Amperometric gas sensor response times

Defect-Engineering of 2D Dichalcogenide VSe2 to Enhance Ammonia Sensing: Acumens from DFT Calculations

Opportune sensing of ammonia (NH₃) gas is industrially important for avoiding hazards. With the advent of nanostructured 2D materials, it is felt vital to miniaturize the detector architecture so as to attain more and more efficacy with simultaneous cost reduction. Adaptation of layered transition metal dichalcogenide as the host may be a potential answer to such challenges. The current study presents a theoretical in-depth analysis regarding improvement in efficient detection of NH₃ using layered vanadium di-selenide (VSe₂) with the introduction of point defects.
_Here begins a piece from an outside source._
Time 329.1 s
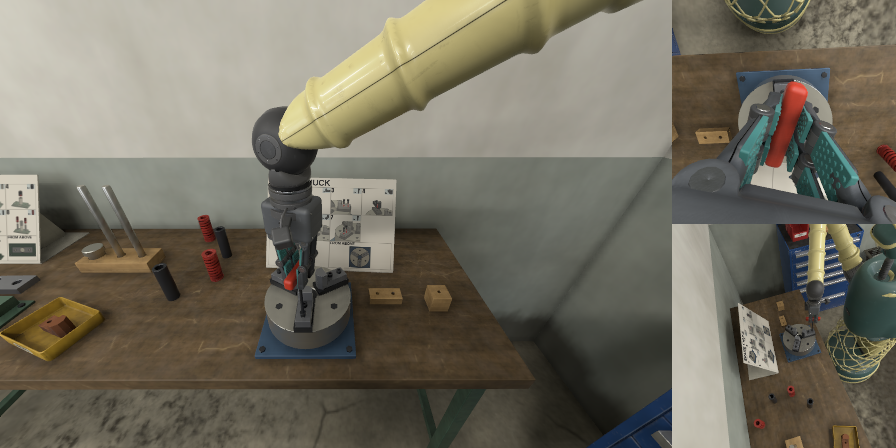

The poor affinity between VSe₂ and NH₃ forbids the use of the former in the nano-sensing device's fabrications. The adsorption and electronic properties of VSe₂ nanomaterials can be tuned with defect induction, which would modulate the sensing properties. The introduction of Se vacancy to pristine VSe₂ was found to cause about an eight-fold increase (from -012 eV to -0.97 eV) in adsorption energy. A charge transfer from the N 2p orbital of NH₃ to the V 3d orbital of VSe₂ has been observed to cause appreciable NH₃ detection by VSe₂. In addition to that, the stability of the best-defected system has been confirmed through molecular dynamics simulation, and the possibility of repeated usability has been analyzed for calculating recovery time. Our theoretical results clearly indicate that Se-vacant layered VSe₂ can be an efficient NH₃ sensor if practically produced in the future. The presented results will thus potentially be useful for experimentalists in designing and developing VSe₂-based NH₃ sensors.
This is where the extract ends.